A 30 year old woman (gravida 4, para 2) presented with 2 1/2 mth amenorrhoea and vaginal spotting. On bimanual pelvic examination, an old tear was felt on posterior cervical lip with enlarged cervix and normal sized uterus. Ultrasonography revealed ectopic pregnancy with placenta implanted on isthmus and upper cervix. Dilatation and curettage was done with cervical packing.

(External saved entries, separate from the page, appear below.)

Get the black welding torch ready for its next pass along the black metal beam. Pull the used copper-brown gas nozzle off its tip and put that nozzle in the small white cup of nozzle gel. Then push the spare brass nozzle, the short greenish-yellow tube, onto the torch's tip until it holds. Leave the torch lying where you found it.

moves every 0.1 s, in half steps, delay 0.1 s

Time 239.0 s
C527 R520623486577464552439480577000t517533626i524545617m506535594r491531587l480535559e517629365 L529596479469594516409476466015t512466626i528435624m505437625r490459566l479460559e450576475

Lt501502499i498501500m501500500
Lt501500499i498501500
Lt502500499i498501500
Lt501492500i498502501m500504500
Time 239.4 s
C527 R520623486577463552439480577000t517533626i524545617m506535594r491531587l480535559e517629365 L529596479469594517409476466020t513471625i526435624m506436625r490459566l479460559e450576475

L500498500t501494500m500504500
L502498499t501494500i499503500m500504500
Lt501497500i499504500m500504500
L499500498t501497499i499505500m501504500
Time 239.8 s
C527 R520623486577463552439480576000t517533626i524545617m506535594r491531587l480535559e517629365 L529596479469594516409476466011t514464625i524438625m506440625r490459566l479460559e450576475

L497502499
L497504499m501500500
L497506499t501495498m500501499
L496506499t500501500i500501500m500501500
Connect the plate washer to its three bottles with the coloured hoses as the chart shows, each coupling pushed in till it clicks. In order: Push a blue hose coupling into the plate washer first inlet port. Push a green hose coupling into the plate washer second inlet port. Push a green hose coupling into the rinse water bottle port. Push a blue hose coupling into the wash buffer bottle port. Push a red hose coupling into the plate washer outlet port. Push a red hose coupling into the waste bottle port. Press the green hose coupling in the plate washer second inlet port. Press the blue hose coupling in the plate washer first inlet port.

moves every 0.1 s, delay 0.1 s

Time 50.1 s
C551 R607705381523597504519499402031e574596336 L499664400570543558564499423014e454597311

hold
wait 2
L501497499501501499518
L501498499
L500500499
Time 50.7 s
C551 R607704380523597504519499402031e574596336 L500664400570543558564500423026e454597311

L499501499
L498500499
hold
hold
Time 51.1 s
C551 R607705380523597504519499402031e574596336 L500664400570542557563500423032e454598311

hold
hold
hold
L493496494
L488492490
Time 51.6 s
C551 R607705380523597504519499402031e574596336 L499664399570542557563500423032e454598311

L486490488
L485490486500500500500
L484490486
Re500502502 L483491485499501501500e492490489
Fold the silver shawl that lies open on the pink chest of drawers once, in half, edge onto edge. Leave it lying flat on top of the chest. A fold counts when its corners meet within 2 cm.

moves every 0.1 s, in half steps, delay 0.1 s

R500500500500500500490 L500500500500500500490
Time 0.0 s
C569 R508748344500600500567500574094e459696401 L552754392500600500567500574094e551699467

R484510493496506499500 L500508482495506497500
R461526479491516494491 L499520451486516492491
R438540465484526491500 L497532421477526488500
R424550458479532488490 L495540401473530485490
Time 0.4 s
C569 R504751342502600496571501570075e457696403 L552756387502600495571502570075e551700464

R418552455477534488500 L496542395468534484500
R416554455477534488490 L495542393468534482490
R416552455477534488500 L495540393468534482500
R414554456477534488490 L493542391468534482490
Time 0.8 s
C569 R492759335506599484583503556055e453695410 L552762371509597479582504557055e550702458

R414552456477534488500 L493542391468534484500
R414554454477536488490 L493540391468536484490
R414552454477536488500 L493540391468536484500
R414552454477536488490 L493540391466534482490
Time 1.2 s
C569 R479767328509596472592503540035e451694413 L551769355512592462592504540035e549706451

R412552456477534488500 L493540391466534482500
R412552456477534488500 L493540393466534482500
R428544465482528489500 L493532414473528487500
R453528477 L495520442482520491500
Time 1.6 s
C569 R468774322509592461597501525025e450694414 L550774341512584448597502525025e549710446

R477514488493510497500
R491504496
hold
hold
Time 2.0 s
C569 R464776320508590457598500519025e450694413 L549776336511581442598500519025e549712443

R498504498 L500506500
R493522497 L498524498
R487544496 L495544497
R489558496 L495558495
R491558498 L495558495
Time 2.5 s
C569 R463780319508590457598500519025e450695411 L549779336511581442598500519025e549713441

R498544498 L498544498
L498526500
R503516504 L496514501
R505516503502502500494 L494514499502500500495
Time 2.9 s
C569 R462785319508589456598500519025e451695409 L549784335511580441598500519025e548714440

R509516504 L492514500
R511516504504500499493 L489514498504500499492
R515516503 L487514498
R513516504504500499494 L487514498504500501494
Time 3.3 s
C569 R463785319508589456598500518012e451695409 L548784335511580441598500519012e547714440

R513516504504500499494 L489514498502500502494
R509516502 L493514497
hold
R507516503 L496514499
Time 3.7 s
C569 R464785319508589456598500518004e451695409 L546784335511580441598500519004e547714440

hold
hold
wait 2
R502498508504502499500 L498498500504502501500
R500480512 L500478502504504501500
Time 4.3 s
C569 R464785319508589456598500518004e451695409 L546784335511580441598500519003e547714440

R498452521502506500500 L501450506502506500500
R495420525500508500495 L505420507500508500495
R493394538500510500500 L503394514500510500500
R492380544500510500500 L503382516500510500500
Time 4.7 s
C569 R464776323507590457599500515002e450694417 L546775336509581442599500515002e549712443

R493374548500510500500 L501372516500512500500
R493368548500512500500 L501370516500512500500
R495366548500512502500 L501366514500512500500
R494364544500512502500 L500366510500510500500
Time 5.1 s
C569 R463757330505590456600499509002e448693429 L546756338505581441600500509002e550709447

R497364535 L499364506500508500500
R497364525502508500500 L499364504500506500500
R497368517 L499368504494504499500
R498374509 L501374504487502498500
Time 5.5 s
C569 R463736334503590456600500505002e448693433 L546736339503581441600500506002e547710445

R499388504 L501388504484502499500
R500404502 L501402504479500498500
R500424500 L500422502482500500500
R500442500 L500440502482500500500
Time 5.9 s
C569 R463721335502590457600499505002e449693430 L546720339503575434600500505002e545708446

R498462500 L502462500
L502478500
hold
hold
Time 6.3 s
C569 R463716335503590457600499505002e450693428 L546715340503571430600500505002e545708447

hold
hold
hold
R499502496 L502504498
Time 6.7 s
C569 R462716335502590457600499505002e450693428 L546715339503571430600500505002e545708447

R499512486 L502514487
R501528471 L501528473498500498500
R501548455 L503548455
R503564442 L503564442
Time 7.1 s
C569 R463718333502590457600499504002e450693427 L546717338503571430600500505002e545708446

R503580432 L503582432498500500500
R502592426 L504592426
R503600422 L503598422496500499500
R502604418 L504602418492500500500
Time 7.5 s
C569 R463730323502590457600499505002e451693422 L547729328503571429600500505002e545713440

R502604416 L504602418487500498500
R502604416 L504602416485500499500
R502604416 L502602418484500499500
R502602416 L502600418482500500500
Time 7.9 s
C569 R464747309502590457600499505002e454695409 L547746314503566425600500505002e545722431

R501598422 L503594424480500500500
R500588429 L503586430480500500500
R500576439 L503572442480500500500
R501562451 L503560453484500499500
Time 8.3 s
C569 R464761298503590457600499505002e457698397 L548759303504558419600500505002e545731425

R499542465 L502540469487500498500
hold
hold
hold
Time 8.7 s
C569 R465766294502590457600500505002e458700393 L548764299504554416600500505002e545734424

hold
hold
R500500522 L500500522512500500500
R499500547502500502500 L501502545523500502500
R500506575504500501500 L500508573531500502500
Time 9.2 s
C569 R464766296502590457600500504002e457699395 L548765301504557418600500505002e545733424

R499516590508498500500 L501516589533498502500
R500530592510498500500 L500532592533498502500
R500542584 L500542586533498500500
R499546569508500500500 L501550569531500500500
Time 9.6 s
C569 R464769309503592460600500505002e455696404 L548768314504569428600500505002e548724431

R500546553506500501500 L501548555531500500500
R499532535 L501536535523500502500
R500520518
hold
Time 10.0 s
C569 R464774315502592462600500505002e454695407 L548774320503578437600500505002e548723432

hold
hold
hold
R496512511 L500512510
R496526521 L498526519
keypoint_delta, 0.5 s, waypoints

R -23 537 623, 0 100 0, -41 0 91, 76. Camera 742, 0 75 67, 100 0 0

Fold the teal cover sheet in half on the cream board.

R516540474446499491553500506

Keywords: Adult, Case Report, Cervix Uteri, Cesarean Section, adverse effects,Dilatation and Curettage, Embolization, Therapeutic, Female, Human, Pregnancy, Pregnancy, Ectopic, etiology,therapy,ultrasonography,


How to cite this article:
Hingorani S R, Parulekar S V, Ratnam K L. Isthmico-cervical ectopic pregnancy following caesarean section. J Postgrad Med 1994;40:33

How to cite this URL:
Hingorani S R, Parulekar S V, Ratnam K L. Isthmico-cervical ectopic pregnancy following caesarean section. J Postgrad Med [serial online] 1994 [cited 2019 Dec 6];40:33. Available from: http://www.jpgmonline.com/text.asp?1994/40/1/33/574





  ::   Introduction Top


Isthmico-cervical ectopic pregnancy is a rare and life threatening condition. It is characterised by implantation of the fertilized ovum in the isthmus, and its subsequent development in the isthmus and cervical canal. Usually it presents with severe haemorrhage vaginally and is often mistaken for an inevitable abortion[1].


  ::   Case report Top


Mrs. SM, a 30 years of old woman, married for 8 years, fourth gravida second para with 1 abortion and 2 living issues (one full term normal delivery and other caesarean section) presented with 2 months amenorrhoea and vaginal spotting. She had another episode of vaginal spotting one month ago.

Her general condition was fair, and vital parameters were within normal limits. Systemic examination revealed no abnormality. Bimanual pelvic examination revealed an external of which admitted a tip of a finger, an old longitudinal tear on the posterior cervical lip, ballooned out cervix measuring 5 to 6 cm in diameter and a normal - sized uterus on top of the cervix.

Real time ultrasonography[2] [Figure - 1] showed a 5.4 x 5.6 cm. gestational sac with decidual reaction around it, in the isthmus and upper cervix. The placenta was implanted on the anterior wall of the isthmus and upper cervix. Foetal cardiac activity was present. The uterus was of normal size and empty. No part of the fetus or placenta was present in the uterine cavity.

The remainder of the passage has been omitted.